韓卓想了一下,突然輕笑一聲,提醒道:“你們事先最好不要提我的名字,只說一位老朋友想見他。”
蘇祖基不解:“哦?爲什麼?”
“我怕那個慫包聽到我的名字嚇成縮頭烏龜,不敢出來了。”
蘇祖基和田所沙面面相覷,韓卓疑惑道:“我看你們對這裡各方面的消息打探得都挺全面的,不知道奎蛇跟我的關係麼?”
蘇祖基解釋道:“這個……我們當然是知道的,但如果站在我的立場上來說,原本只是一個替堂馬總會打工的馬仔,突然有些異能,應該更加找機會與韓先生親近纔對,怎麼會……就是和韓先生好像有些分歧的模樣。”
韓卓冷笑道:“還能因爲什麼,長本事了,癩蛤蟆吃到天鵝肉,飄起來了唄。”
蘇祖基的工作做得很快,當天晚上就替他們約好了雙方見面的時間地點。
蘇祖基還留了一個心眼,怕韓卓和奎蛇真得翻臉,先讓奎蛇把九公給弄出來,好在現在靈氣自帝陵山涌出,九公傷雖然沒有復元,也不必整天呆在祭壇裡了,天黑的時候,還給了韓卓。
韓卓見九公的元神竟然被打得七零八落,心裡也有點不可思議,應志誠光靠一個馭鬼控屍術,能把入夢境的九公打成這樣。
轉念一想,那個蘇祖基總是說九公修煉的鬼道跟他們有相通之處,心想應志誠既然能跟他們扯上線,沒準也是從他們那裡得到制服九公的方法。
現在應志誠已經可以說是死無對證,他也無意與南疆祖巫在這些事上面東拉西扯,只接收了九公,查看了他的傷勢,雖然元神受傷嚴重,好在修爲並沒倒退。
九公現在還是昏迷不醍,韓卓把他帶回了養魂殿,玫瑰見她的九公殿下雖然受着很重的傷,人畢竟是回來了,喜極而泣,對着韓卓一番千恩萬謝。
韓卓讓她把九公帶到養魂殿最底層,九公本來不大能見光,現在要養傷,還是在地下越深越好。
到了將近午夜,纔到蘇祖基安排的時候,他們把奎蛇約在帝陵山東面山腳下的一片曠野外,韓卓心想也對,方便他逃跑嘛。
九公也是在那裡送上來的,看來奎蛇已經在那經營了一段時間了。
那些離御都也不是很遠,只是相當於繞着帝陵山轉了小圈,韓卓把九公送回養魂殿後,徑直來到帝陵山先行修煉,魔識籠罩着附近整塊區域。
見奎蛇已然準時到達,韓卓微微一笑,踏着虛空一步走到奎蛇所處位置的上空。
“有日子不見啊,奎老闆。
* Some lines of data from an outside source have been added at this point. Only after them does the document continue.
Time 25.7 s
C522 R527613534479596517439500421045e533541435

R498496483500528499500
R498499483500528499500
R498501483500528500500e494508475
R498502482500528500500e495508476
”
奎蛇身形一震,暗道一聲不妙,想要再遁地開溜,韓卓率先說道:“你覺得還能跑到哪裡去?”
奎蛇把臉轉了回來,一臉訕笑:“韓……韓爺。”
韓卓一步一步朝他走了過去,帶着強大的氣勢,壓迫得奎蛇有些透不過氣來,眼珠子像彈子一般,來回左右不停的滾動。
“看起來,你應該是南州異能者的首領了吧?”
“這個……這個……主要是因爲韓爺的擡愛。”
“那天晚上,跟着那個掌心會冒火的傢伙一起收磚瓦巷的保護費,怎麼着,發財了吧?”
“啊?”奎蛇帶着一臉無辜又委屈的表情,“韓爺,您是不是誤會了啊,我怎麼可能去那種地方收保護費呢,我現在是什麼身份,西四區的流水每個月就多少錢了,怎麼會看上那點芝麻綠豆的東西。”
“這也是我奇怪的地方,如果是爲了錢,你完全沒有必要啊。”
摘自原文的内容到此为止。